Once again it’s the holiday season with a tradition of gift giving to folks you care about! At Sanford Addiction Treatment Centers, we care about our Excursions readers and we have one of those practical little gifts for you.
Gathering with people you love …
We understand families managing substance use disorder (SUD) during the holiday season can experience heightened levels of anxiety -along with the joy of sharing gifts and gathering with people you love. We know it is not joyful to worry about family members with active addictions at holiday gatherings. Or the anxiety of dealing with a newly recovering family member at these events. It is joyful to have help and support for your anxiety and this is our gift to you – our readers!
Our gift to you is this anonymous statement entitled, “Letting Go”. We share this statement with family members of current clients at the first session of our family education series. And along with the statement, we want to offer specific methods of “letting go” as well.
Letting go does not mean to stop caring; it means I can’t do it for someone else.
Letting go is not to cut myself off; it’s the realization I can’t control another.
Letting go is not to enable; but to allow learning from natural consequences.
Letting go is to admit powerlessness; which means the outcome is not in my hands.
Letting go is not to try to change or blame another; it’s to make the most of myself.
Letting go is not to care for; but to care about.
Letting go is not to fix; but to be supportive.
It’s not to judge; but to allow another to be a human being.
Letting go is not to be in the middle arranging the outcome; but to allow others to affect their own destinies.
Letting go is not to be protective; it’s to permit another to face reality.
Letting go is not to deny; but to accept.
Letting go is not to nag, scold or argue; but instead to search out my own shortcomings and correct them.
Letting go is not to adjust everything to my own desires; but to take each day as it comes and cherish myself in it.
Letting go is not to criticize and regulate anybody; but to try to become what I dream I can be.
Letting go is not to regret the past; but to grow and live for the future.
Letting go is to fear less and to live more.
And our methods of “letting go”
- Take several deep, slow breaths.
- Remind yourself that you are not in control of your loved one’s addiction, you are only in control of yourself.

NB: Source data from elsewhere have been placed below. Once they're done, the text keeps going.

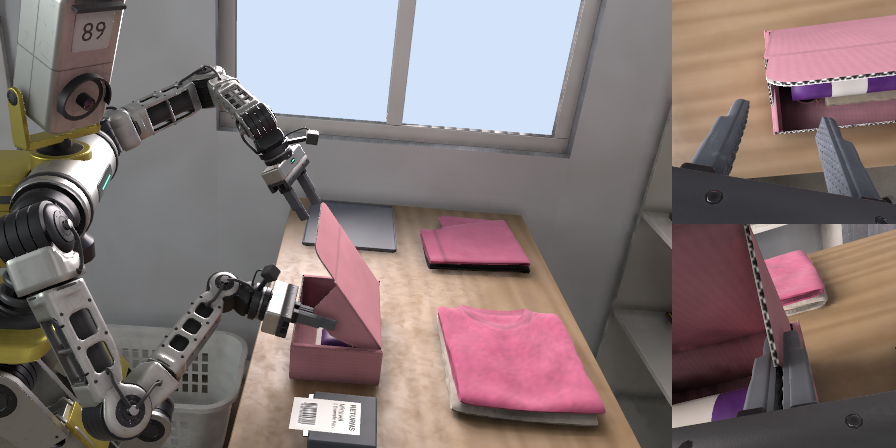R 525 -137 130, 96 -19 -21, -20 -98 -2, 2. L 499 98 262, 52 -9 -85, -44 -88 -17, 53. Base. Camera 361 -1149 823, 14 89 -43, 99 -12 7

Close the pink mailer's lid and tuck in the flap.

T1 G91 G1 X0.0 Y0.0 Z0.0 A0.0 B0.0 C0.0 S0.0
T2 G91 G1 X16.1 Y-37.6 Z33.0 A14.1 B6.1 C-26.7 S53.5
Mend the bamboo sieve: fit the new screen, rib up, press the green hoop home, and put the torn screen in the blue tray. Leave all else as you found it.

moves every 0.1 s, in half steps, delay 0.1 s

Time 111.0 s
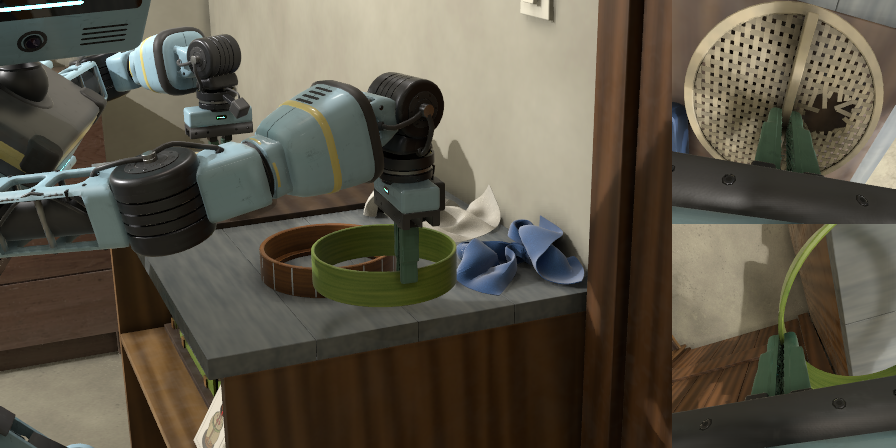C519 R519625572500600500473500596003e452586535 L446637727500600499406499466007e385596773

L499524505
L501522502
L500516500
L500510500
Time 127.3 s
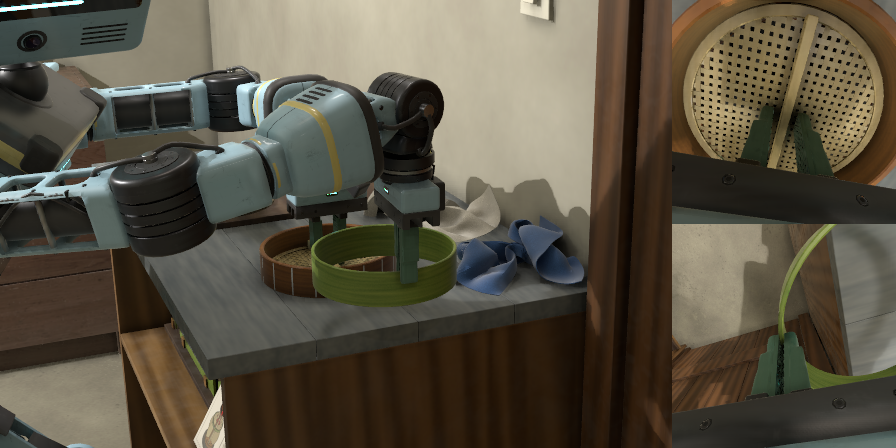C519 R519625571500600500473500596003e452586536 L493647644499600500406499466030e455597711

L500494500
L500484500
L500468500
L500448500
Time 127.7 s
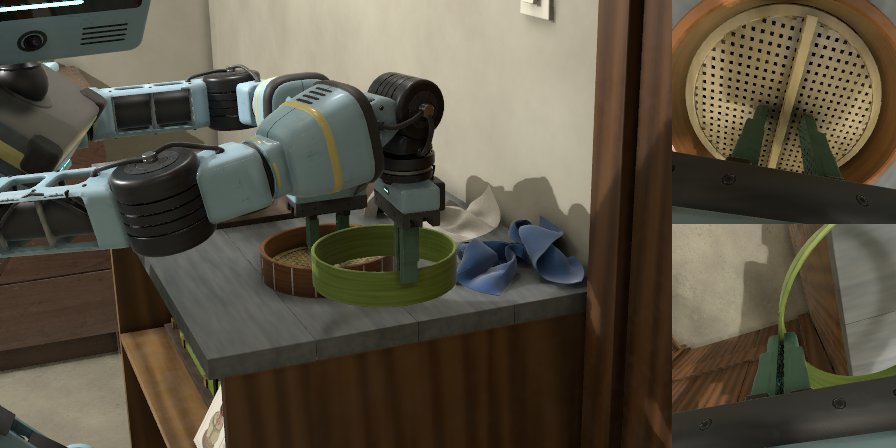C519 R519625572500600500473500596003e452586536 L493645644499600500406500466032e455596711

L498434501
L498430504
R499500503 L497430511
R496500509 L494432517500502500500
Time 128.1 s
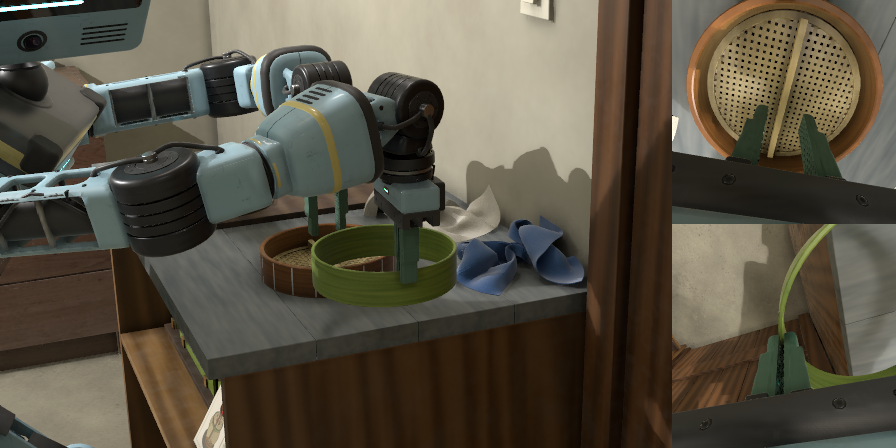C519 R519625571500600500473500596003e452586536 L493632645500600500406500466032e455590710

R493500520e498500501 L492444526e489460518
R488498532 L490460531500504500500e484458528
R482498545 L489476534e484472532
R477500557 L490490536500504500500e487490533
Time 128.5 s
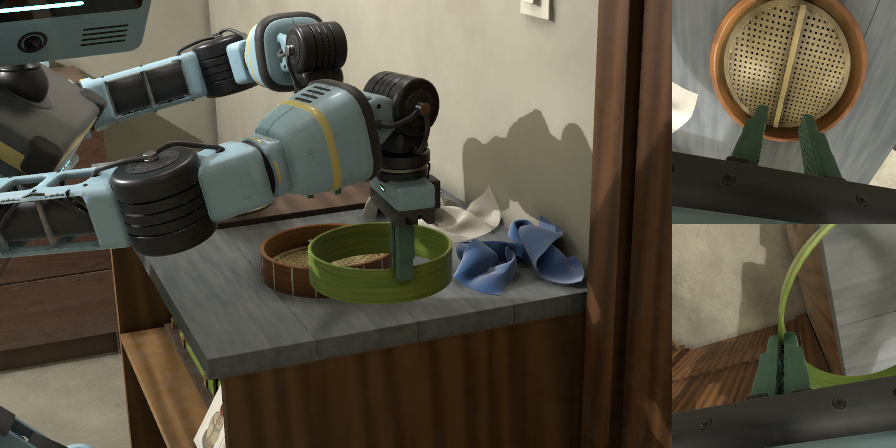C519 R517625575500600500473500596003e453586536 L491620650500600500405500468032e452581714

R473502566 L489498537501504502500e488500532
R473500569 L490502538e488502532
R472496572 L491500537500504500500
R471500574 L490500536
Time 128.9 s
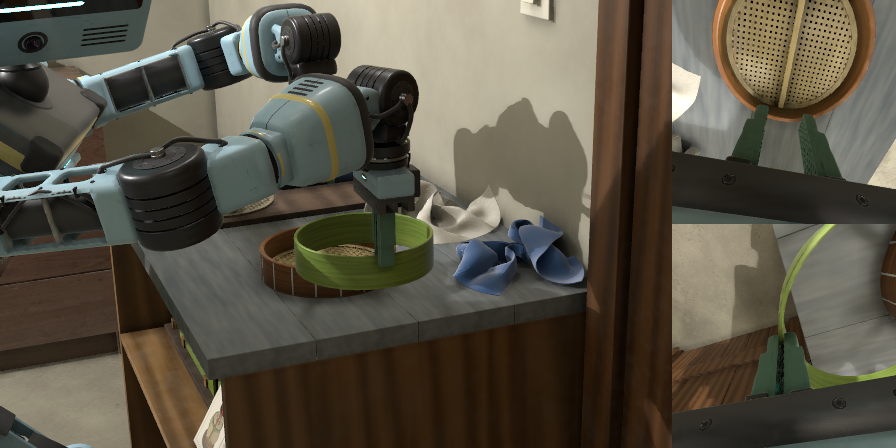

- Remind yourself that being in control of yourself means you can do something to help yourself feel better…and that is your job in this moment. Keep breathing deeply and slowly. Remind yourself you are not alone with these unpleasant sensations and feelings.
- Come up with a list of things you could do in this moment (or very soon) that could help you soothe. Call or text a support person and express your anxiety
Get to a support meeting-perhaps add extra meetings through the holiday season
Arrange to meet with a support person on a regular basis during the holidays
- Print or write down the “Letting Go” statement and read it daily through the holiday season
- Re-read past articles about enabling, controlling and boundaries. The real answers to letting go are in these past articles and in the recommended books. If you haven’t gotten your own copy of any of these “good reads”-it’s time to give yourself a gift and purchase one of them!
- Have fun and enjoy the people you love!
Happiest of holiday seasons from Sanford’s Family Program.